By the end, when he was bubble-wrapped in 2024, he trusted only his family and his closest aides. And they protected him with a damaging chimera. Sugarcoated interpretations of polls that were not reflected elsewhere. Extreme efforts to redesign the presidency to adapt to his ever more fragile state. Trashing Robert Hur for telling the truth. Refusing to do the cognitive testing that might have established a diagnosis.
“The public should be informed of the whole truth. Not selective truth,” Dr. Jonathan Reiner, an internist and cardiologist at George Washington University Hospital who has been a White House medical consultant for the last four administrations, told Jake Tapper and Alex Thompson for their compelling new book about Biden’s Shakespearean fall, “Original Sin.”

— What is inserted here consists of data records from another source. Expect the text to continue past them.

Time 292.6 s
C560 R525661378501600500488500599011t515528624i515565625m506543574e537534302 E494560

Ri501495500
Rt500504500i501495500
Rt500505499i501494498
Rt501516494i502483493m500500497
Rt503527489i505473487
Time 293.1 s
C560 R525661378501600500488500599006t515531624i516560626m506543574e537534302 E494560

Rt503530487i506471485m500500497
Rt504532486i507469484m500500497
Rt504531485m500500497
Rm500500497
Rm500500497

“Selective truth” sounds disturbingly like “alternative facts,” as Kellyanne Conway called Donald Trump’s modus vivendi. Tapper and Thompson show how Biden and his inner circle created an alternate universe that they tried to sell to the media and the public — the sort of corrosive mirage of unreality that Trump excels at building.

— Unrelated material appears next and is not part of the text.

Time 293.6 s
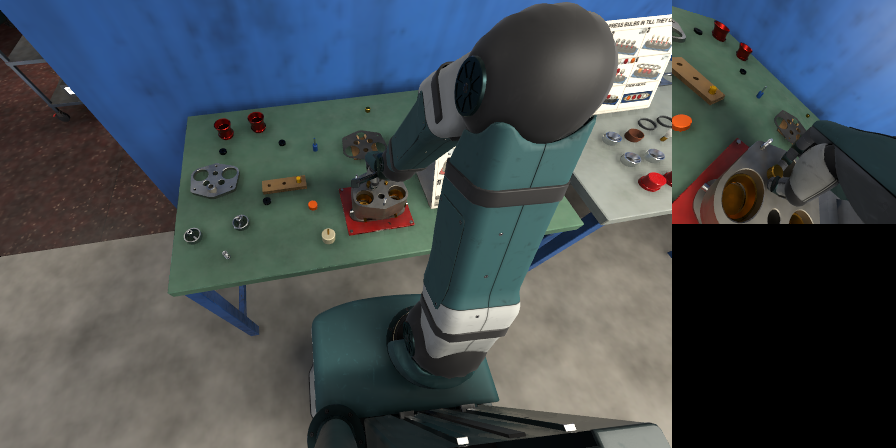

It was painful and infuriating to watch, and it’s painful and infuriating to read about. The nadir, of course, was Biden’s cascade of caesurae at the debate. It was not, as his advisers insisted, merely a bad night. It was a stunning display of a steep mental decline.
Witnesses behind the scenes told me they were dismayed from the start, when Biden showed up less than a half-hour before the debate started. He didn’t want to do a walk-through and test the equipment. He already seemed out of it, even though his large staff contingent seemed — to some CNN folks — oddly sanguine.
It was not just Joe and Jill who wanted to hang on to power, with all the perks and trips and, for Jill, glamorous Vogue covers. It was also their advisers, Mike Donilon, Steve Ricchetti, Anita Dunn, Anthony Bernal, Ron Klain and Annie Tomasini. The “palace guard,” as Chuck Schumer derisively dubbed top Biden advisers, slid from sycophancy to solipsism.
The more Biden was out of it, the more his hours and responsibilities were curtailed, the more of a vacuum there was at the top, the more power the advisers had. They treated his alarming deterioration like a political vulnerability, something to be concealed, not a matter of concern to all Americans, something we had a right to know.
It took the Democrats far too long to acknowledge and push back against what Americans could see with their own eyes. Democratic pooh-bahs and lawmakers were silent when they should have been screaming — as the Republicans are now with Trump’s egregious assaults on the Constitution, his cringey grifting, his crazed revenge moves against anyone who has crossed him, and his loony Truth Social screeds attacking Bruce Springsteen and Taylor Swift.
The Bidens and their allies still try to prove Biden is all there. He has done interviews on “The View” with Jill, and the BBC on his own, acting as though what happened was not a shocking tableau of duplicity.
“President Joe Biden got out of bed the day after the 2024 election convinced that he had been wronged,” Tapper and Thompson write. “The elites, the Democratic officials, the media, Nancy Pelosi, Barack Obama — they shouldn’t have pushed him out of the race.” The polls said he could have beaten Trump, Biden felt, and his team had always doubted Kamala Harris’s abilities.
But the polls Biden kept counting on never existed — except in Bidenworld’s gauzy alternate universe.